Short term deadlines and goals induce diet behavior and diet mentality. No matter what we call it, anything that is merely a short term change is a diet. So we have to first recognize we are changing our lives.

Rather than waiting until graduation to celebrate let’s take this time to educate ourselves and train for the next phase of our lives. We need more than “book smarts”, we need real life experience for implementing this knowledge.

Think of this time as a college education. You are learning skills that will apply for the rest of your life. You get to try different things and find what works for you. What you want to apply to your life and what doesn’t appeal to you at all.  You even get to go on “internships” and see how it all works in real life.

Don’t be too strict with yourself, especially as you learn new skills and test things out. We’ve all had the experience of deciding we were going to be “good” and lose weight only to find ourselves eating cookies 5 hours, or 5 minutes, later. That’s not a lack of willpower or an indication that something is wrong with you. That is an indication that you are pretty darned normal!

Recognize that weight loss is not a straight line. We encounter challenges along the way. Sometimes as we learn new skills we will eat in response to these challenges. In fact, it may be that we are less aware than normal and so we continue to eat in response to challenges in which case some weight will creep on, or it may be that a major binge period comes and we pack on 10 or 20 pounds. Neither is the end of the world. Neither situation means you are a failure. You are a perfectly normal, beautiful, worthy human being.

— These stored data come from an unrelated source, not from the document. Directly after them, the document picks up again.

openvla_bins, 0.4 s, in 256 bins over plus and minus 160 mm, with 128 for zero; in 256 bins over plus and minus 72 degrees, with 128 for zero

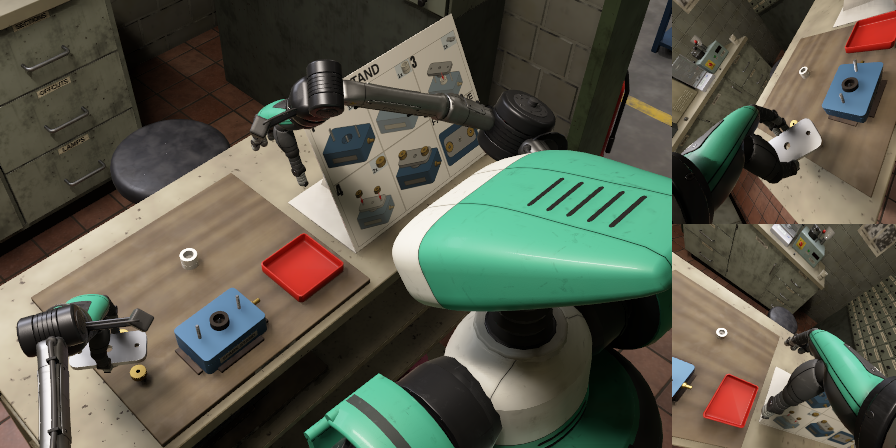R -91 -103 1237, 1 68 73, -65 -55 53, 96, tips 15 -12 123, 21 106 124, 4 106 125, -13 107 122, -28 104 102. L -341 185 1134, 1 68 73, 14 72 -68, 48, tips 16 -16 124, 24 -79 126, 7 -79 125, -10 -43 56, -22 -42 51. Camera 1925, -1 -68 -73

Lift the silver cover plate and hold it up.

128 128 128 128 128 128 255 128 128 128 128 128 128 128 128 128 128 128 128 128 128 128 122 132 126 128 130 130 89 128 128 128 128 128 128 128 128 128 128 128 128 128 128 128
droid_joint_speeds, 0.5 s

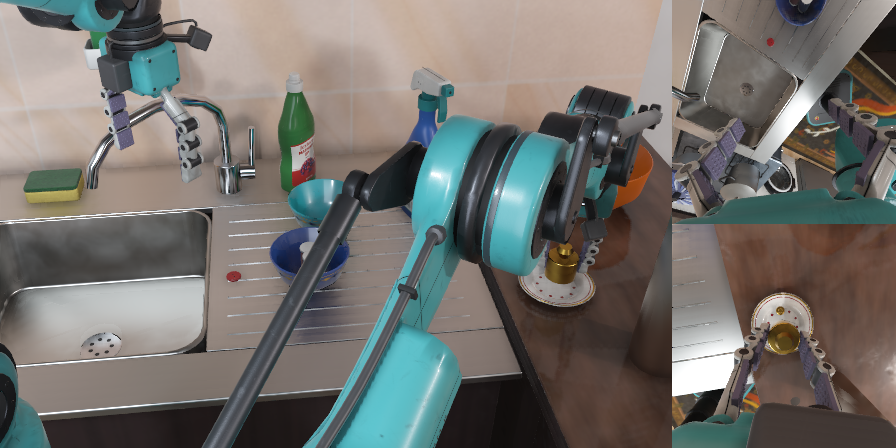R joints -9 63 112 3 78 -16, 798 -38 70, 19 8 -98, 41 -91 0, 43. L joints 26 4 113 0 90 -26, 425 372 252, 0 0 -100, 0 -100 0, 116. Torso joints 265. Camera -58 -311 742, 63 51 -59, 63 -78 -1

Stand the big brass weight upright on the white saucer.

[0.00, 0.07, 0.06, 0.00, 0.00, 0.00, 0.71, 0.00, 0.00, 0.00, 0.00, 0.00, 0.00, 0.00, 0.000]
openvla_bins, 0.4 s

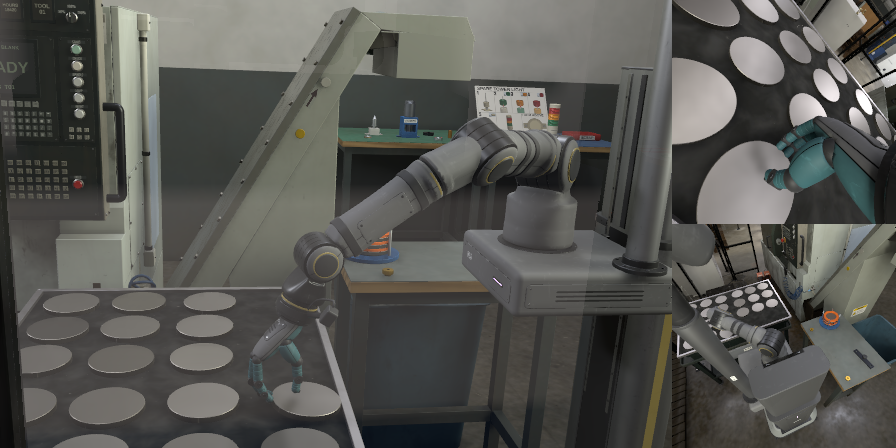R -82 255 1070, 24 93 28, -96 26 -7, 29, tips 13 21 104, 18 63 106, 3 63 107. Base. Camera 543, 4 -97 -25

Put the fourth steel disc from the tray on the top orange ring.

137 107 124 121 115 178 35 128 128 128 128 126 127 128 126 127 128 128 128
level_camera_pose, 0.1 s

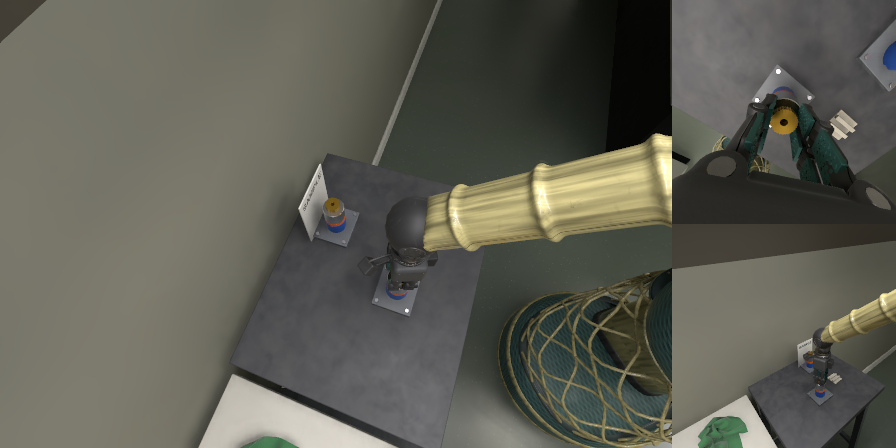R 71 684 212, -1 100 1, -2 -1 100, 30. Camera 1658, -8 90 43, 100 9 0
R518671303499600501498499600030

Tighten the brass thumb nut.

I know how easy it is to feel disgusted with yourself for “slipping” but those feelings don’t get us back on track. They are merely old messages that helped us become overweight in the first place!

When those feelings come up, it is time to go back to the mirror and practice being loving to yourself. Love yourself, no matter where you are in your weight loss journey. We must learn to love ourselves NOW, not expect that we will suddenly love ourselves once we have reached our goal weight. Because we won’t–we will find something else to hate ourselves for, and as long as we do you will gain that weight back.

By loving yourself now you take food as a weapon away, so you no longer need to punish yourself with food.

Now that’s an accomplishment to celebrate!